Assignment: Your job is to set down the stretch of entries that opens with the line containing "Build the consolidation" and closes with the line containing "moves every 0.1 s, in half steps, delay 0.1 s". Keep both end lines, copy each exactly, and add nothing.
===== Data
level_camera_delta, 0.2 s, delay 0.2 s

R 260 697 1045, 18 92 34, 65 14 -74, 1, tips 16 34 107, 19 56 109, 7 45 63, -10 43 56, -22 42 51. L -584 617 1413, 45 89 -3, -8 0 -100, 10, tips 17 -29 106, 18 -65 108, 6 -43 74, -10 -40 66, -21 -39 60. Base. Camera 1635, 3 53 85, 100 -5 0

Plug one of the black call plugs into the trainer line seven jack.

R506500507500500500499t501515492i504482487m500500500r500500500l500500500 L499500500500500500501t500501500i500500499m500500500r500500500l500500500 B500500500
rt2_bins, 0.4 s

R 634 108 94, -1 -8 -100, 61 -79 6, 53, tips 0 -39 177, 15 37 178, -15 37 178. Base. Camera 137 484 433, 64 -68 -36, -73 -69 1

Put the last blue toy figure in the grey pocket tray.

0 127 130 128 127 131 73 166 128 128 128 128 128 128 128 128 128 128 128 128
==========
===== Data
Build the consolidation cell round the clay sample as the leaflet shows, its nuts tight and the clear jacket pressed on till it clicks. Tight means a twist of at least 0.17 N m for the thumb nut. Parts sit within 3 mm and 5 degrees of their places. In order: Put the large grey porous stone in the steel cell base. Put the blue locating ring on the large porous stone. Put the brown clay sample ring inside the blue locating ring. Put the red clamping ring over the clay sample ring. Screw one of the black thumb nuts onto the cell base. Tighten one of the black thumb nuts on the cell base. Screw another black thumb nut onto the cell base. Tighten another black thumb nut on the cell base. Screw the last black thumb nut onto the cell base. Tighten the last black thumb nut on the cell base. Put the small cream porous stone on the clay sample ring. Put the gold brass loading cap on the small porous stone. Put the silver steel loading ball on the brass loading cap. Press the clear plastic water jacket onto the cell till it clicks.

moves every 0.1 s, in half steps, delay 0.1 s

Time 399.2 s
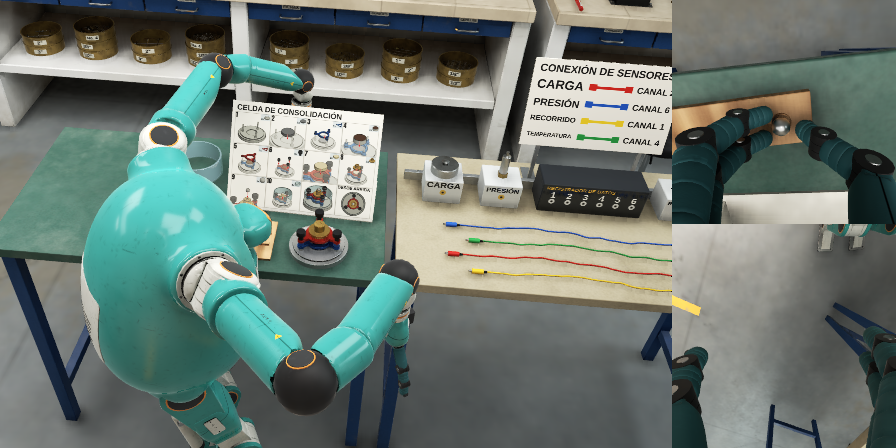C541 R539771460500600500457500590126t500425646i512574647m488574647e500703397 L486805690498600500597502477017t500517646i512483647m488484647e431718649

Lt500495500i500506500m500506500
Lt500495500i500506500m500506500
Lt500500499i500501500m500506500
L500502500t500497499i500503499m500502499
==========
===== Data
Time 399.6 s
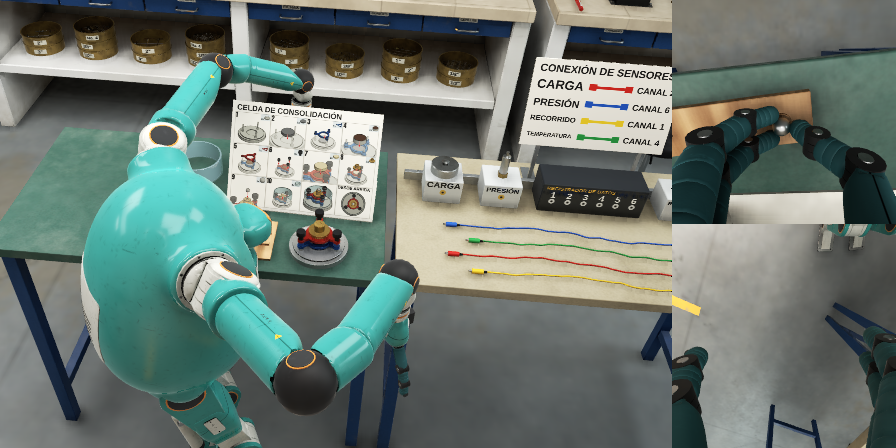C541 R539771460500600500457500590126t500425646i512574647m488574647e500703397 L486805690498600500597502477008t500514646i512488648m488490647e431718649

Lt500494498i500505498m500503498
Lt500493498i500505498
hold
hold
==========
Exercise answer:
Build the consolidation cell round the clay sample as the leaflet shows, its nuts tight and the clear jacket pressed on till it clicks. Tight means a twist of at least 0.17 N m for the thumb nut. Parts sit within 3 mm and 5 degrees of their places. In order: Put the large grey porous stone in the steel cell base. Put the blue locating ring on the large porous stone. Put the brown clay sample ring inside the blue locating ring. Put the red clamping ring over the clay sample ring. Screw one of the black thumb nuts onto the cell base. Tighten one of the black thumb nuts on the cell base. Screw another black thumb nut onto the cell base. Tighten another black thumb nut on the cell base. Screw the last black thumb nut onto the cell base. Tighten the last black thumb nut on the cell base. Put the small cream porous stone on the clay sample ring. Put the gold brass loading cap on the small porous stone. Put the silver steel loading ball on the brass loading cap. Press the clear plastic water jacket onto the cell till it clicks.

moves every 0.1 s, in half steps, delay 0.1 s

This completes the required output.